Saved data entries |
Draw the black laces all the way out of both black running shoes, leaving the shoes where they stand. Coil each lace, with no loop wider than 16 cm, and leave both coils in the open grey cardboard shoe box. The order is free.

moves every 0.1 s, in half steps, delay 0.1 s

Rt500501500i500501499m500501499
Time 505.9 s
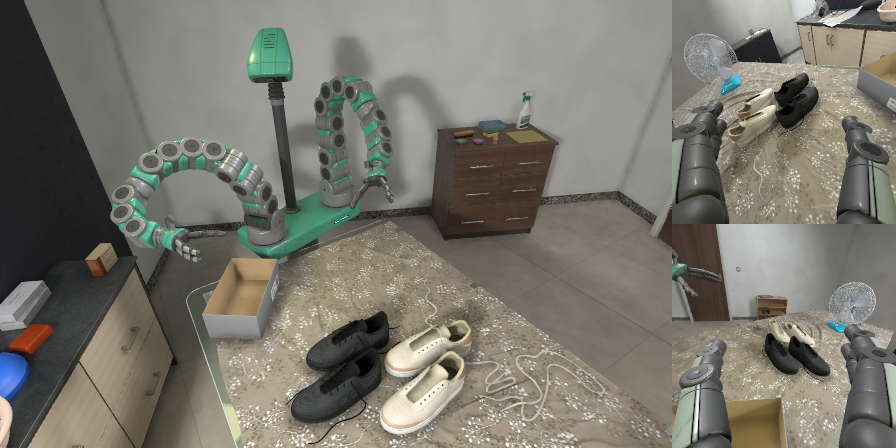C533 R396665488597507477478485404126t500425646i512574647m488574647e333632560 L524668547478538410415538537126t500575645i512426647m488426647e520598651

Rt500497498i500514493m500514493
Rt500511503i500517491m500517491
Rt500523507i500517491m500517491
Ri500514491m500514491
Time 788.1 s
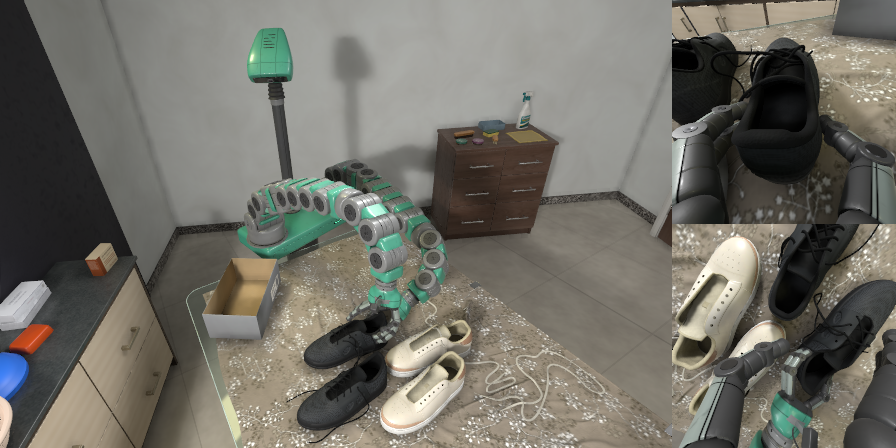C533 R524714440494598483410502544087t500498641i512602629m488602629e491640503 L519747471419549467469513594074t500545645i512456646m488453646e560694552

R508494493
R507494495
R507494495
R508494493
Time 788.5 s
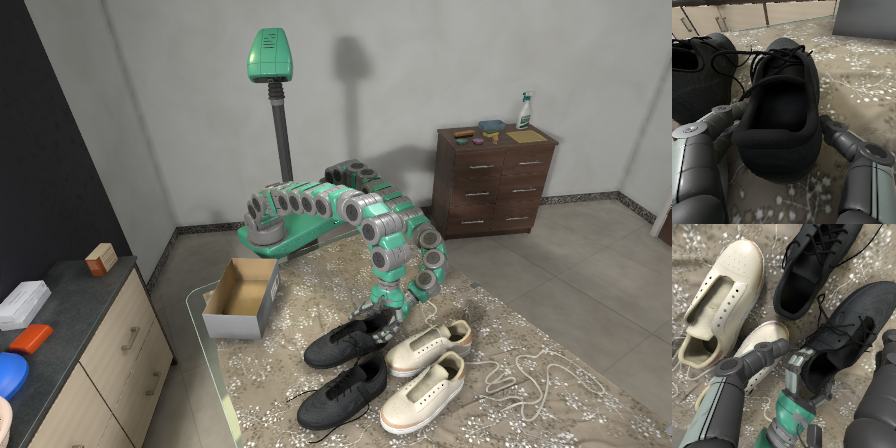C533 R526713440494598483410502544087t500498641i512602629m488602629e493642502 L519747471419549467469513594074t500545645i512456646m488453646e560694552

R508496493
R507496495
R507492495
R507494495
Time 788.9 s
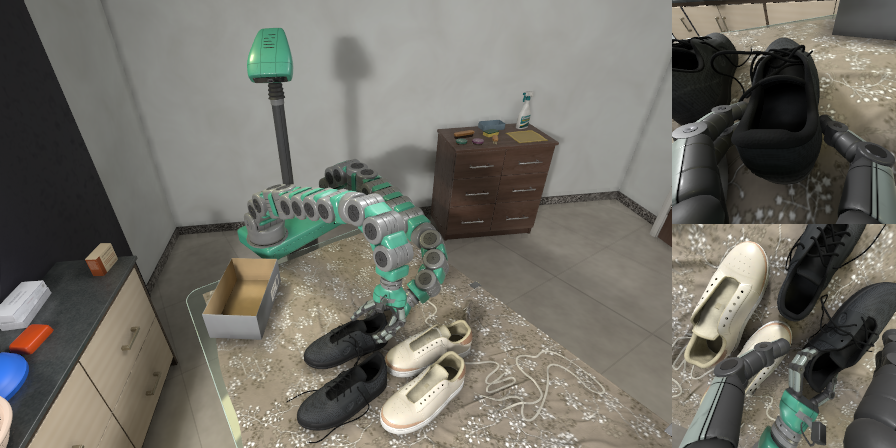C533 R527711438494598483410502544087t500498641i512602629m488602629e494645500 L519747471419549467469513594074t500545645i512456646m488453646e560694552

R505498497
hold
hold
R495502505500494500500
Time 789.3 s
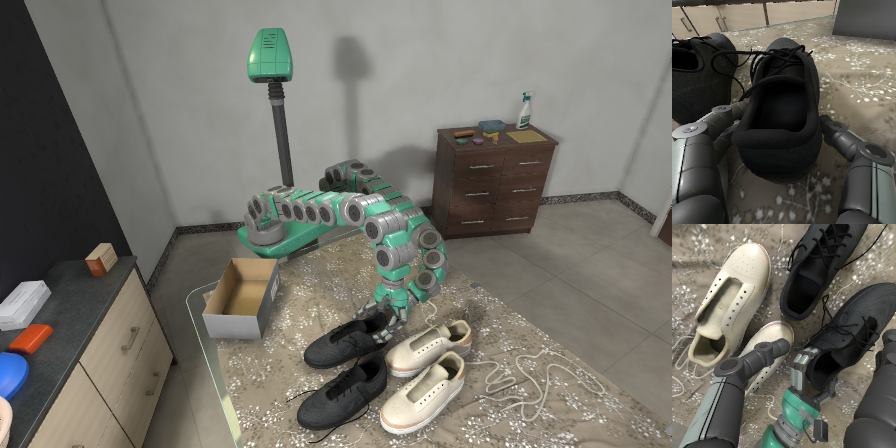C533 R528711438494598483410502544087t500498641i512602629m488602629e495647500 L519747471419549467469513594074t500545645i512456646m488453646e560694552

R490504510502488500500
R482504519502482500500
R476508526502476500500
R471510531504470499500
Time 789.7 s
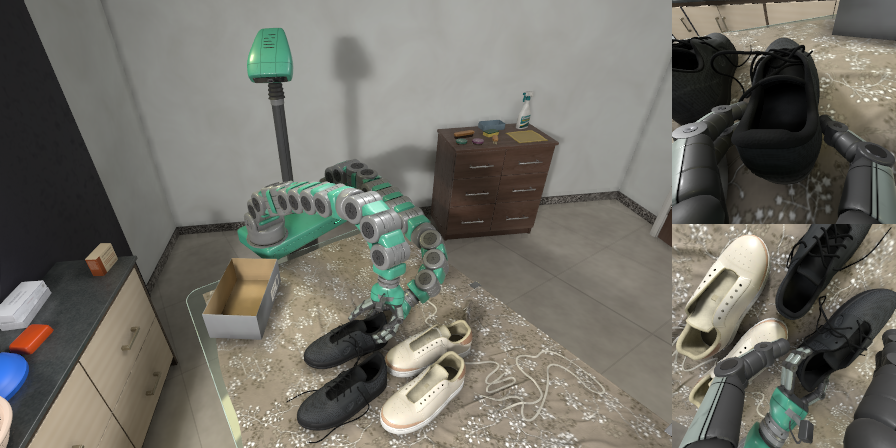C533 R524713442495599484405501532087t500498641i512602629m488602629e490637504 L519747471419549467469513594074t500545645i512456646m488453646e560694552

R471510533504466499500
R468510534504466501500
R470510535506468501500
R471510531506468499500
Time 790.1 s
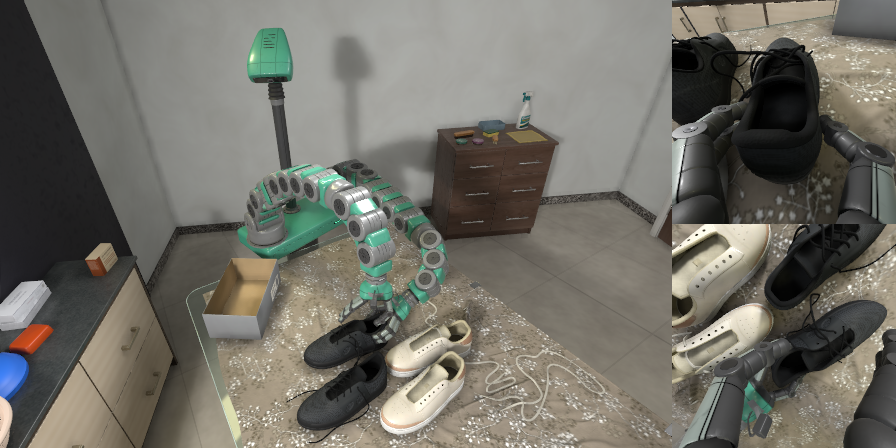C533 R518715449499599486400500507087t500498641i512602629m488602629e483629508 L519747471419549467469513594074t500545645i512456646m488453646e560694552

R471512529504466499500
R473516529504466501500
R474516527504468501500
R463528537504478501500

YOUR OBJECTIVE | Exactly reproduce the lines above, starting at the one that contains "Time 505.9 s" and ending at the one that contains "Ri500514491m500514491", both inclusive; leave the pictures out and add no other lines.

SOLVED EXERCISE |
Time 505.9 s
C533 R396665488597507477478485404126t500425646i512574647m488574647e333632560 L524668547478538410415538537126t500575645i512426647m488426647e520598651

Rt500497498i500514493m500514493
Rt500511503i500517491m500517491
Rt500523507i500517491m500517491
Ri500514491m500514491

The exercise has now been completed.